Мы перебрались на левый берег. Геннадий с собаками ушел к вершинам, а я, как более уставший, в пол-горы пошел в направлении вверх по течению, больше для занятия, чем с конкретной целью. Расчет был на то, что собаки закружат какого-нибудь медведя, а уж дальше по обстоятельствам. Приближался вечер.
Через минут 30-40 от начала движения я отчетливо впереди и справа от себя услышал громкий лай наших собак на одном месте. Сомнений быть не могло, собаки остановили зверя. Уверенный в том, что Геннадий сверху хорошо видит и слышит собак, я спокойно, подготовившись к возможному выстрелу, двинулся к месту события.

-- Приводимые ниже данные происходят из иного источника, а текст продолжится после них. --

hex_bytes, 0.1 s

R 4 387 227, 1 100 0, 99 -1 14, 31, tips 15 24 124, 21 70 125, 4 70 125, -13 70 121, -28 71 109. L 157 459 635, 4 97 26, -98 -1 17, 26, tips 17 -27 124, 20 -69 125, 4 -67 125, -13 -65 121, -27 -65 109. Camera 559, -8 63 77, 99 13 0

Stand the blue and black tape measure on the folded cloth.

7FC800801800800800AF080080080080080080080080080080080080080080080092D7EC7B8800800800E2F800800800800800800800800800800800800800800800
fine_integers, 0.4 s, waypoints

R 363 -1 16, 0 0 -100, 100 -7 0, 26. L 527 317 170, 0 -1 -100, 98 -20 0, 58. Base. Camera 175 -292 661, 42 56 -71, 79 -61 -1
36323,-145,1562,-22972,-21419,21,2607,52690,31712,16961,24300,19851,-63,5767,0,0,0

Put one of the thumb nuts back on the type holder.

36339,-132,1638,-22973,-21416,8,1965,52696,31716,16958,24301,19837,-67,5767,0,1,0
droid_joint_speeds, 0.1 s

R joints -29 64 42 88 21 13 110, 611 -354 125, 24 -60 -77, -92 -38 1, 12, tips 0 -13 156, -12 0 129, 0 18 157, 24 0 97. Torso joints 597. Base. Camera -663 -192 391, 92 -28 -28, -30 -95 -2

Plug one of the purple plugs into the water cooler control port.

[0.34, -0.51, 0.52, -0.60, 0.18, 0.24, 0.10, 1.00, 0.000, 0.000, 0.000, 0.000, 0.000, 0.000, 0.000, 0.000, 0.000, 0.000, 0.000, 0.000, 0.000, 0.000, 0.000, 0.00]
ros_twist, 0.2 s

Собаки то затихали, то начинали громко лаять. Но на одном месте. Метров за 100 до собак слева от направления открылась ровная, достаточно чистая поляна, уходящая по некрутому косогору вверх. Зная, что Геннадий близко, я вышел на кромку поляны, чтобы лучше рассмотреть собак. В верхнем углу поляны стоял развесистый большой кедр. Все движение собак происходило у его основания.
Почувствовав меня, собаки забесновались. Шум, гам, рев собак заставили меня двигаться быстрее. Я не заметил, как увлекшись, я отдалился о кромки поляны на чистое место. Мое внимание было приковано к кедру, взведенный «Лось» я держал у плеча.

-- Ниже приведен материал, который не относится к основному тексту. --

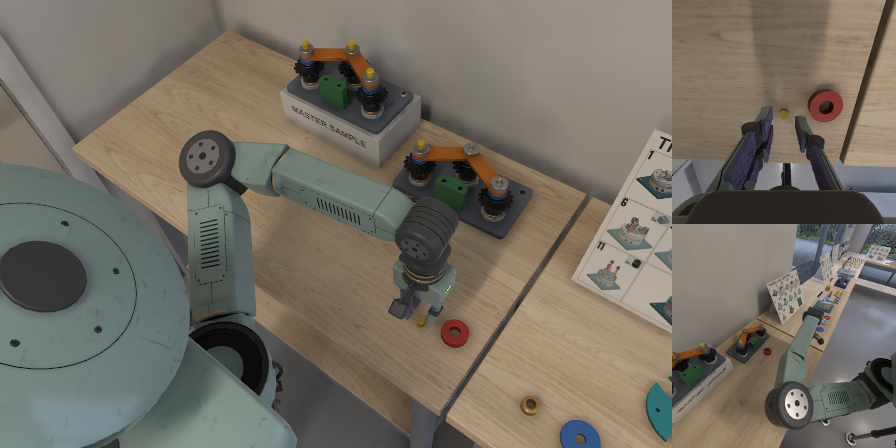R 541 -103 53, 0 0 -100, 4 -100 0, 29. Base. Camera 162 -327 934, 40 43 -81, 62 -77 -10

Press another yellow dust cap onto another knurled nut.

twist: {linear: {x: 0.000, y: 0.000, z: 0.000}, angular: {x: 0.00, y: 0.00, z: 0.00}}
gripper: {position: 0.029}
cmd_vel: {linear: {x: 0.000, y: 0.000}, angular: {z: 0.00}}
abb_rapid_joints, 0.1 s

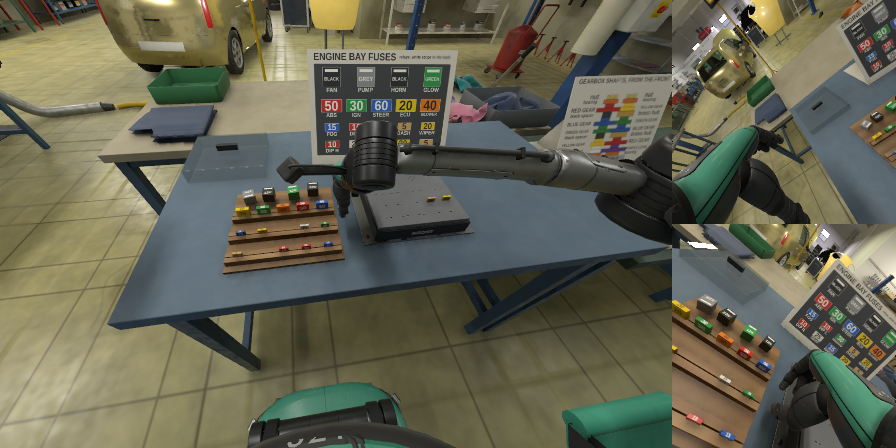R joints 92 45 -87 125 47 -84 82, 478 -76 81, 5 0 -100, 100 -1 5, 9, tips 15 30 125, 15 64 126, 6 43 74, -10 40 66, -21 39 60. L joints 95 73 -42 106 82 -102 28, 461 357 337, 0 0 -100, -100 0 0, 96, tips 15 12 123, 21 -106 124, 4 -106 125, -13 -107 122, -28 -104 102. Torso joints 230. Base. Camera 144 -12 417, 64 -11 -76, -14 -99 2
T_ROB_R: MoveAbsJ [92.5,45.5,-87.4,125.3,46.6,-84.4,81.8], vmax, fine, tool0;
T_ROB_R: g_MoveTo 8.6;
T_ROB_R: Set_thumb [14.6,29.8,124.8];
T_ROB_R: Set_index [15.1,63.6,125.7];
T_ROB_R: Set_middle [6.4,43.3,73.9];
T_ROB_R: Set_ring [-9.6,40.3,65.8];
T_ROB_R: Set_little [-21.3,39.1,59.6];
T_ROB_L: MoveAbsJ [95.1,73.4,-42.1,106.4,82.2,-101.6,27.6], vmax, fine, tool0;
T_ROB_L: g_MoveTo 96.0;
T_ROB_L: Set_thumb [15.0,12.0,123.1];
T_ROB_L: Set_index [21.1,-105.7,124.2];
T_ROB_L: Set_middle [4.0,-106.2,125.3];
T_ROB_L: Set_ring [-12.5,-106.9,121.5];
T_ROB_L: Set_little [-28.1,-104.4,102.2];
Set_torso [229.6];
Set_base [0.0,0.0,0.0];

Вдруг ветки кедра затрещали и откуда-то сверху по стволу дерева на землю свалился средних размеров бурый медведь.
Ударившись о землю, он подпрыгнул. И тут я увидел глаза зверя. До него оставалось метров 60-70, но я отчетливо видел глаза живого зверя, смотревшего точно на меня, Собаки буквально повисли на нем.
Несмотря на их хватки, медведь бросился в мою сторону, не переставая смотреть в мои глаза. Выражение его глаз было, как мне казалось, напряженным. Однако страха и паники в этих глазах не было. Я даже видел цвет этих глаз – карие. Зверь стремительно приближался ко мне. Я точно держал его в разрезе прицела, но не стрелял. Стрелять было некуда. Медведь мчался ко мне «щучкой». В прицел я видел только его голову и немного груди. То и дело в разрезе мелькали собаки. Я не стрелял, боялся задеть собак.

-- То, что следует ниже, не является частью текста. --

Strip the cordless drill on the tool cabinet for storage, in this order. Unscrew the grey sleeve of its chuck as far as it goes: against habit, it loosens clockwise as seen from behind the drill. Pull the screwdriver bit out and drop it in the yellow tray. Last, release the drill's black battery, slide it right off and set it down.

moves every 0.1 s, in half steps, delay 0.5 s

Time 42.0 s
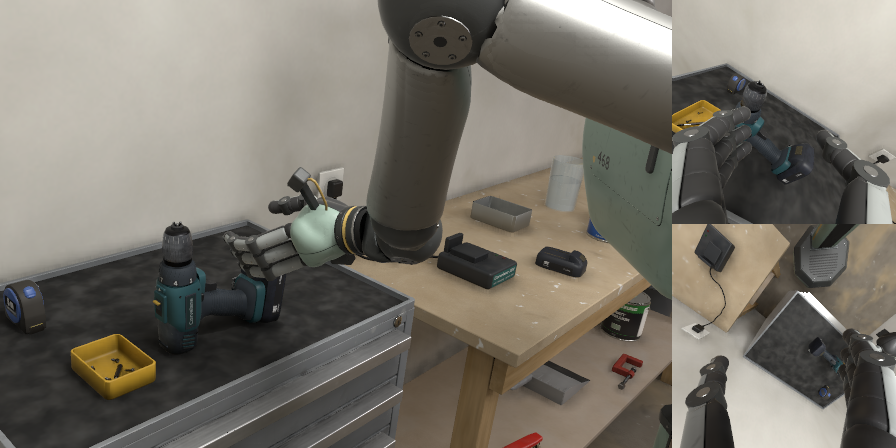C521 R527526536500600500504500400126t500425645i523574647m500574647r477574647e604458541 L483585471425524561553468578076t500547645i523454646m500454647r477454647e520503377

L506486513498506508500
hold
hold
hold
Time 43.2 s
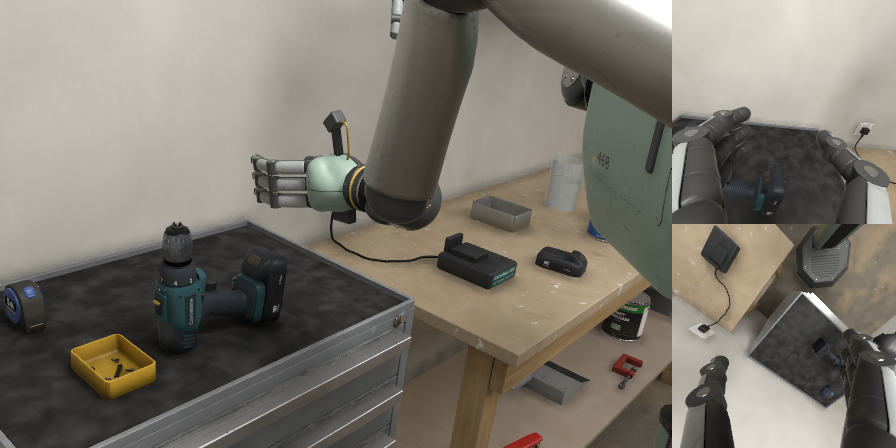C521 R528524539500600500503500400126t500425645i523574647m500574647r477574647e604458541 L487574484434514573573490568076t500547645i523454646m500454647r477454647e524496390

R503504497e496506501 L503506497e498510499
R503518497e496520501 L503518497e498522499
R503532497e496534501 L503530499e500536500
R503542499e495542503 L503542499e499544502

Расстояние между нами сокращалось. В голове мелькала надежда, что собаки развернут зверя в бок и можно будет стрелять наверняка. Но вот уже 20, 15, 10 метров, все тоже. Когда оставалось метров 6-8, я выстрелил в голову. До этого момента мы четко смотрели друг другу в глаза. Не знаю, что видел в моих глазах зверь. Я видел уверенный, целенаправленный взгляд животного, которое знало, что делало.
Выстрел пришелся в нос, точнее сказать, в «хрюшку» носа. Медведь повернул в сторону. Тут же я услышал громкий визг одной из собак, большой черно-серой лайки. Замертво она скатилась к моим ногам. Убил собаку. Передернул затвор карабина и выстрелил уже точнее в бок, под лопатку медведя. Медведь дернулся и завалился в заросли черемухи правее от меня, метрах в двадцати, захрипел, еще был жив.
Тут я услышал крик Геннадия сверху, от кедра. – Сергеич, ты кого стрелял? Гена не видел произошедшего. Он, оказывается, был далеко и не успел добежать вовремя. Сразу за его громким криком с кедра свалились три медвежонка: два крупных и один совсем маленький, нынешний. С поросячим визгом они разбежались по сторонам. Вот и разгадка. Собаки нашли медведицу с медвежатами, загнали их на дерево. Я и Гена, ушедший далеко, не видели этого.
Собаки рвали битую медведицу. Геннадий выстрелом из СКСа добил зверя, и мы утащили его на берег, к лодке.
Много лет прошло с тех пор, но я четко помню глаза той медведицы. Почему они были без страха? Потому что она была дома. Это мы охотники в гостях. Уверенные в себе, и даже самоуверенные. Нас не останавливает ни страх, ни стихия. Мы идем в лес с оружием, с собаками, забывая, что идем в чужой дом. А в лесу на нас чхали, не боятся пойти лобовую атаку, защищая себя и своих. Меня, кстати, спасло то же, что я не развернулся боком и задом.
Не могу сказать, что после той мрачной охоты я перестал охотиться. Охочусь всю жизнь. В лесу чувствую себя уютно. Но все равно, вспоминая глаза медведицы, знаю, что в тайге я не дома, в гостях и стараюсь вести себя поинтеллигентнее.